Skip to contents

bin_quantile() takes a vector of numeric values and converts them into intervals using the quantile() and cut() functions in R, such that the data is equally distributed across each of the unique intervals. Binning continuous independent variables into categorical representations is an important pre-processing step for building credit scorecards, and needs to take place prior to fitting a logistic regression model.

Usage

bin_quantile(
  x,
  n_bins = 4L,
  min_value = -Inf,
  max_value = Inf,
  decimals = 0L,
  digits = 10L,
  na.rm = FALSE
)

Arguments

x

A numeric vector to convert to a categorical factor vector

n_bins

(Integer) The number of "bins" (unique intervals) to be returned; default is 4

min_value

(Numeric) The value to floor the lowest interval at; default is -Inf (no floor)

max_value

(Numeric) The value to ceiling the highest interval at; default is Inf (no ceiling)

decimals

(Integer) The number of decimals to round the quantile values to before creating intervals; default is 0 (round to the nearest integer)

digits

(Integer) Number of digits to display in the console for each interval; this helps avoid scientific notation (default is 10)

na.rm

(Logical) Should NA and NaN (missing) values be removed from x before calculating the quantile bins? Default is FALSE.

Value

A vector of factors with the same length as x, representing the interval that corresponds to each value in x

Examples

# Use the function's defaults
bin_quantile(
  x = iris$Sepal.Width * 100
) |>
  levels()
#> [1] "[-Inf,280]" "(280,300]"  "(300,330]"  "(330, Inf]"
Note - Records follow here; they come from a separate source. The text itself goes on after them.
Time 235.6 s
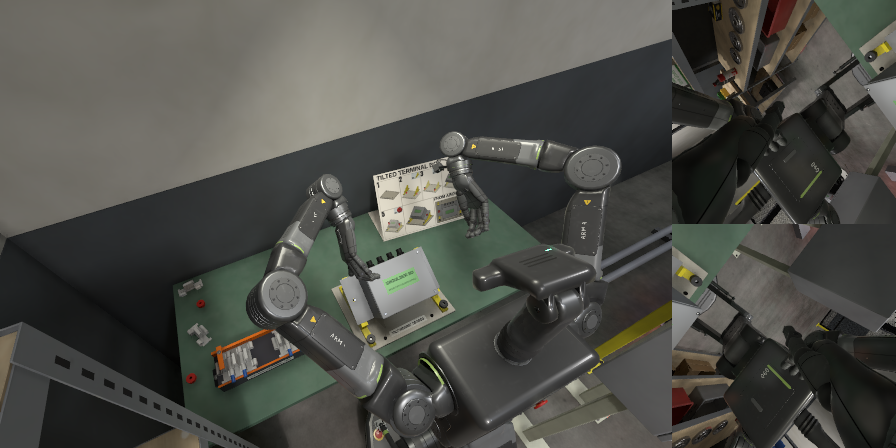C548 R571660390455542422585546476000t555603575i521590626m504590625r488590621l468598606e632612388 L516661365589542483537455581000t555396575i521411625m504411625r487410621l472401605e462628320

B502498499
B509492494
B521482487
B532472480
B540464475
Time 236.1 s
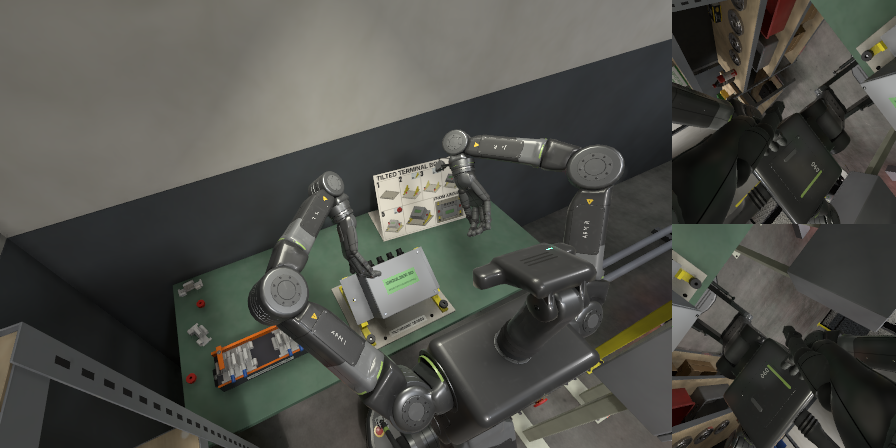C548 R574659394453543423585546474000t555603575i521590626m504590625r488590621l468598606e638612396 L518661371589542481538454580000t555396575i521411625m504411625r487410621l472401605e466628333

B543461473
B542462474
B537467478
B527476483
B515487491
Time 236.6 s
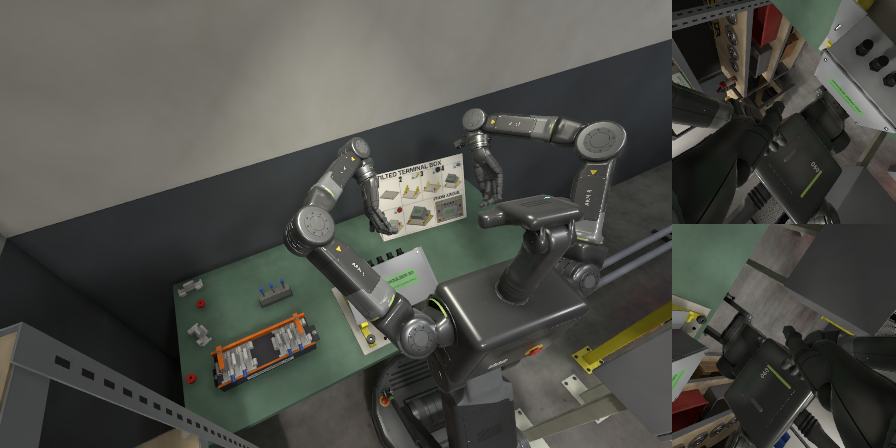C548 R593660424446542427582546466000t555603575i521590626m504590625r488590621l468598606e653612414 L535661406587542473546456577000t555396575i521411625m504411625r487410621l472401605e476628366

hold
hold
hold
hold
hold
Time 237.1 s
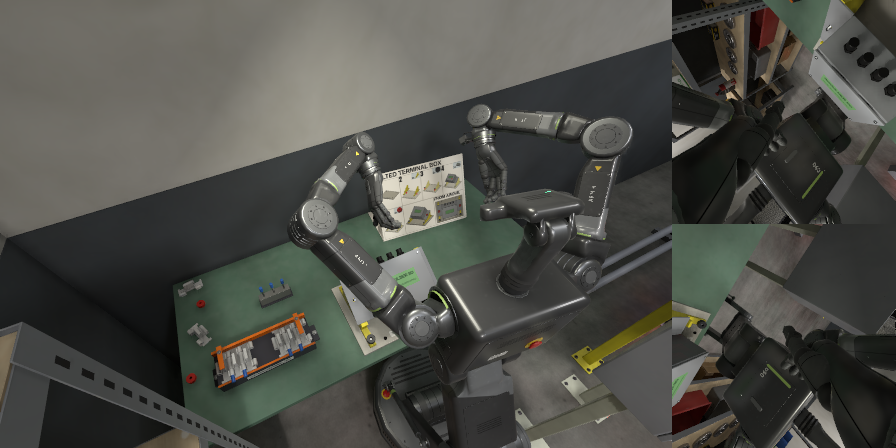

# Specify the number of bins, include min and max cap to the lowest and
# highest intervals
bin_quantile(
  x = iris$Sepal.Width * 100,
  n_bins = 3,
  min_value = -5,
  max_value = 9999
) |>
  levels()
#> [1] "[-5,290]"   "(290,320]"  "(320,9999]"

# Handle small `x` values by ignoring rounding intervals to nearest whole
# number
bin_quantile(
  x = iris$Sepal.Width,
  decimals = 2
) |>
  levels()
#> [1] "[-Inf,2.8]" "(2.8,3]"    "(3,3.3]"    "(3.3, Inf]"
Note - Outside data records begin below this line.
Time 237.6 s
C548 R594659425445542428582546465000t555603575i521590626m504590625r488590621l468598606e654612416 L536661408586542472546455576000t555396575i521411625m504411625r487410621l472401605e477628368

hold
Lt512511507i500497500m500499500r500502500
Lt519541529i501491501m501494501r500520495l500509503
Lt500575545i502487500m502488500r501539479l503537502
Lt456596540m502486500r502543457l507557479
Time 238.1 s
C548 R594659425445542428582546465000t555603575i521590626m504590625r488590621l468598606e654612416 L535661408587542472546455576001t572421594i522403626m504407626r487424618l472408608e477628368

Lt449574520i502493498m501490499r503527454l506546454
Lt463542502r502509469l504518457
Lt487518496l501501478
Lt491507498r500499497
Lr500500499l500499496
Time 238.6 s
# Remove missing values in `x` before the binning calculation
bin_quantile(
  x = c(iris$Sepal.Width, NA),
  decimals = 2,
  na.rm = TRUE
) |>
  levels()
#> Warning: `bin_quantile()` produced some NA values for input values that were outside of the defined `min_value` or `max_value` specifications
#> [1] "[-Inf,2.8]" "(2.8,3]"    "(3,3.3]"    "(3.3, Inf]"